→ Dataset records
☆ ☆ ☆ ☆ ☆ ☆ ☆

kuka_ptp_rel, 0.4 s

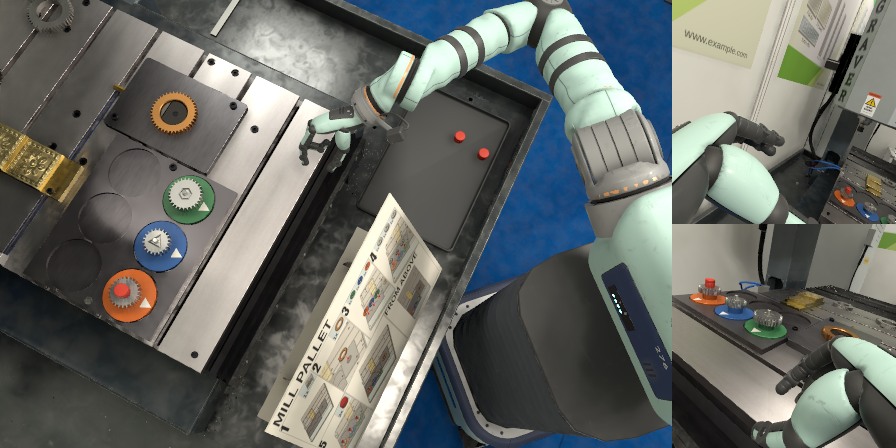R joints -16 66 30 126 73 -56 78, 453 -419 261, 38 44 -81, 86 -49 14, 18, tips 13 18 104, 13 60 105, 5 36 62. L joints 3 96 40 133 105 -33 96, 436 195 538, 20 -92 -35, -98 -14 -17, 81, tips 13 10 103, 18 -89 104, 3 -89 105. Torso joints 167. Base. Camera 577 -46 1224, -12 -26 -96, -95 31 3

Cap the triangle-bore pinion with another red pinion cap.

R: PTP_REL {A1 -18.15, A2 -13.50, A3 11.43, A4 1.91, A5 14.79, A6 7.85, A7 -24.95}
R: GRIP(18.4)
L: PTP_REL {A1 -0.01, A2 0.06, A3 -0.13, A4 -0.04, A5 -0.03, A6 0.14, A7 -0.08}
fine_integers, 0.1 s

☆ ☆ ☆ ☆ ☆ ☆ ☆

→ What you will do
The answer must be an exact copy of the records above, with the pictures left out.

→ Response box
kuka_ptp_rel, 0.4 s

R joints -16 66 30 126 73 -56 78, 453 -419 261, 38 44 -81, 86 -49 14, 18, tips 13 18 104, 13 60 105, 5 36 62. L joints 3 96 40 133 105 -33 96, 436 195 538, 20 -92 -35, -98 -14 -17, 81, tips 13 10 103, 18 -89 104, 3 -89 105. Torso joints 167. Base. Camera 577 -46 1224, -12 -26 -96, -95 31 3

Cap the triangle-bore pinion with another red pinion cap.

R: PTP_REL {A1 -18.15, A2 -13.50, A3 11.43, A4 1.91, A5 14.79, A6 7.85, A7 -24.95}
R: GRIP(18.4)
L: PTP_REL {A1 -0.01, A2 0.06, A3 -0.13, A4 -0.04, A5 -0.03, A6 0.14, A7 -0.08}
fine_integers, 0.1 s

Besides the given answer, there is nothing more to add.